Description: The number of voice calls that were missed by agents during the evaluation period. A missed call is one that is not answered by an agent within 20 seconds.
Resolution: This is behavioral and does not have a systems operation type resolution. Lowering the number of missed calls might be done by adding agents or training.

Parameter Default Value
Threshold 20 (20 incoming call per minute, for 1 minute, will raise the alarm)
Evaluation Period 60 seconds
Evaluation Periods 1

4. To Instance Packet Loss Rate

Description: The ratio of packet loss for calls in the instance, reported every 10 seconds.
Resolution: If you see a sudden spike in packet loss, start by reviewing your local network for any recent changes.

Parameter Default Value
Threshold 1% – entered as a value between 0.01 (1%) and 1 (100%)
Evaluation Period 60 seconds
Evaluation Periods 3

5. Lambda Execution Duration

Description: The maximum execution time for any Lambda function in the account.
Resolution: If the Lambda functions invoke 3rd party APIs and you see a sudden spike in execution time, check if permissions have changed, or if network setting have changed.

Parameter Default Value
Threshold 5000 milliseconds (one execution greater than this value, in one, one minute window, will trigger the alarm)
Evaluation Period 60 seconds
Evaluation Periods 1

6. Lambda Execution Errors

Description: A Lambda function in the account failed to return usable data.
Resolution: Check the following: Lambda timeout, out of memory, bad input params, failure to get a response from a downstream service, failure to return a 1 level deep data map for Connect.

Parameter Default Value
Threshold 1 (one error, in one, one minute window, will trigger the alarm)
Evaluation Period 60 seconds
Evaluation Periods 1

Step 4. Open the CloudWatch Dashboard

After the CloudFormation stack deployment completes successfully, navigate to the Outputs tab in the AWS Console. Follow the link next to the key named Dashboard to open the CloudWatch Dashboard created by the template. This will open in the CloudWatch area of the AWS Console. You can also confirm the alarms were created by clicking on the Alarms heading in the left hand menu.

Dashboard Usage

The CloudWatch Dashboard is a read-only wall-board view of the Connect instance health.
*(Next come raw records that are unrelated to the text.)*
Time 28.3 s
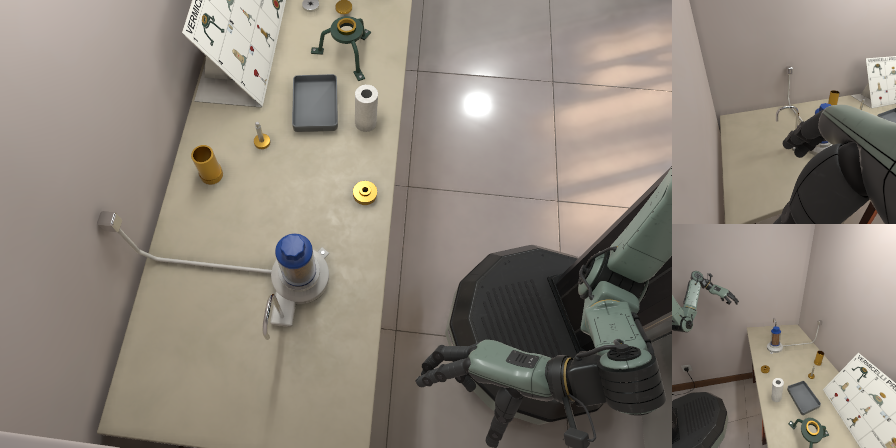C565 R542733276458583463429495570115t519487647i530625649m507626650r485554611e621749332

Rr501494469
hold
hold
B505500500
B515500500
You can use the built-in AWS Console functionality to make the dashboard full screen.

Amazon CloudWatch dashboard actions
Fullscreen Dashboard

You can also set a dark theme and set the dashboard to continuously update every minute.

Fullscreen Dark with Refresh

Alarms Usage

If you configured an email address, you will receive an email every time one of the CloudWatch metric alarm threshold values is crossed. The remediation steps to take will depend on which alarm was activated. The body of the email will describe what steps to take. The information in the alert bodies is kept deliberately short for security compliance.
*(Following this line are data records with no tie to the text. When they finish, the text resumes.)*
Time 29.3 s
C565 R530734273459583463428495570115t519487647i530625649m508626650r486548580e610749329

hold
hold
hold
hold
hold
If you need to raise any of the metric alarm thresholds, find the stack in the CloudFormation area of the AWS console, choose Update, use same template, change the parameters and update the stack.

Caveats

Creating a Dashboard in CloudFormation takes some code gymnastics because the dashboard has to be embedded as a JSON string. Fortunately, the CloudFormation FN::Sub intrinsic functions can be applied to the JSON to substitute the Connect Instance ID. Unfortunately, it’s not so easy to replace the annotation values in the Dashboard widgets that illustrate the alarm thresholds. If you change an alarm threshold, you will need to manually change it in the dashboard JSON, or in the deployed dashboard. (The annotation is a visual reference only and is not linked to the actual threshold configured in the alarm).

The Lambda execution duration alarm includes all Lambda functions in the AWS Account. In a production setting or an account being used for multiple parts of your business, you would want to filter by Dimension – FunctionName to set up alarms for specific functions.

Conclusion

In this post, we showed how to use Amazon CloudWatch Dashboard and CloudWatch Alarms to monitor key operational metrics of your Amazon Connect instance. We configured and deployed a CloudFormation template to create a Dashboard, CloudWatch Alarms, SNS Topic and optional SNS Subscription to send email notifications when alarms are raised.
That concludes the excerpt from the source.